Abstract
Objectives. Glucokinase encoded by GCK is a key enzyme that facilitates phosphorylation of glucose to glucose-6-phosphate. Variants of GCK gene were shown to be associated with type 2 diabetes (T2D) and coronary heart disease (CHD). The goal of this study was to investigate the contribution of GCK gene-body methylation to the risk of CHD. Design and Methods. 36 patients (18 males and 18 females) and 36 age- and sex-matched controls were collected for the current methylation research. DNA methylation level of the CpG island (CGI) region on the GCK gene-body was measured through the sodium bisulfite DNA conversion and pyrosequencing technology. Results. Our results indicated that CHD cases have a much lower methylation level (49.77 ± 6.43%) compared with controls (54.47 ± 7.65%, P = 0.018). In addition, GCK gene-body methylation was found to be positively associated with aging in controls (r = 0.443, P = 0.010). Conclusions. Our study indicated that the hypomethylation of GCK gene-body was significantly associated with the risk of CHD. Aging correlates with an elevation of GCK methylation in healthy controls.
1. Introduction
Diabetes and cardiovascular disease (CVD) are two common diseases with close relationship [1]. At least 65% of diabetic patients died from heart diseases or stroke. Even when glucose levels are under control, diabetes would greatly increase twofold of the risk of heart disease and stroke [2]. As a major type of CVD, coronary heart disease (CHD) has drawn a lot of attention in its pathogenic mechanism. Evidence has shown that variation in CHD incidence and mortality among different populations may be explained by the interaction between environmental and genetic factors [3]. Environmental factors contributing to the development of CHD include diabetes, hypertension, plasma lipid, smoking, and obesity [4, 5].

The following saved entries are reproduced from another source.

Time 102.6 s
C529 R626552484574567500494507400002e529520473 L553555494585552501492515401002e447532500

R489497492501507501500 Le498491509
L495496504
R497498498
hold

Aberrant epigenetic modifications may bridge the environmental and genetic factors and thus lead to pathological consequences such as diabetes and CVD [6]. Familial aggregation of CHD, diabetes, and obesity can reflect epigenetic processes that can be explained by common environmental factors such as diet habits [3, 7]. By introducing or removing CpG sites, some single nucleotide polymorphisms (SNPs) may impact gene expression through the alteration of DNA methylation level and contribute to the risk of disease [8].
DNA methylation is an important modification of epigenetics and often occurs at CpG dinucleotides in mammals [9]. Hypermethylation in promoter regions has been known to repress gene expression [10, 11]. However, DNA methylation in gene-body shows a bell-shaped correlation with gene expression [12, 13]. Specifically, genes with middle-level expression have higher levels of gene-body methylation in plants and invertebrates [13]. Positive correlation between expression and gene-body methylation is also presented in a variety of human tissue types [12, 14]. Adrian Bird proposed that gene-body methylation represented “orphan promoters” that might be used at the early stages of development [15]. Methylation of gene-body may activate the transcription of canonical gene, although the functions of the gene-body CGI remain largely unknown [11].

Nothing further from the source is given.